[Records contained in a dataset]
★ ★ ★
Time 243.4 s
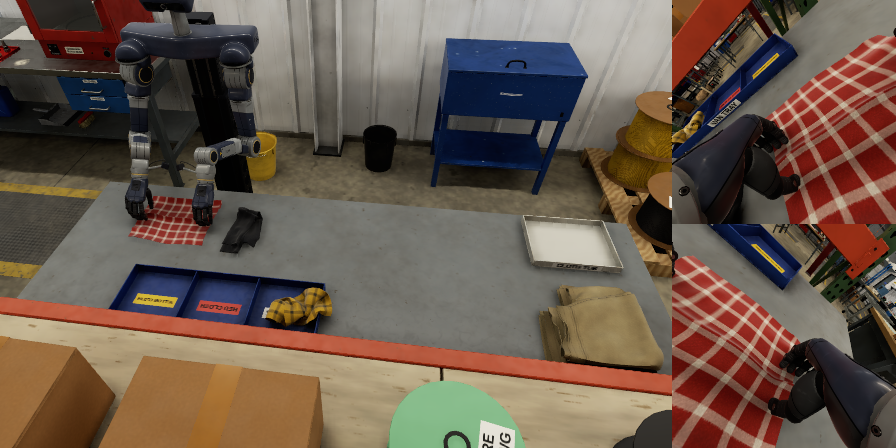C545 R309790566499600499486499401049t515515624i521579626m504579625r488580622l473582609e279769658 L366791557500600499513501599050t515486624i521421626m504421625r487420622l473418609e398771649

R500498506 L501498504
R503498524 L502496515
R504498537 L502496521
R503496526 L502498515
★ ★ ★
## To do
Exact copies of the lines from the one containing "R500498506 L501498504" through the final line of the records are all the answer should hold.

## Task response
R500498506 L501498504
R503498524 L502496515
R504498537 L502496521
R503496526 L502498515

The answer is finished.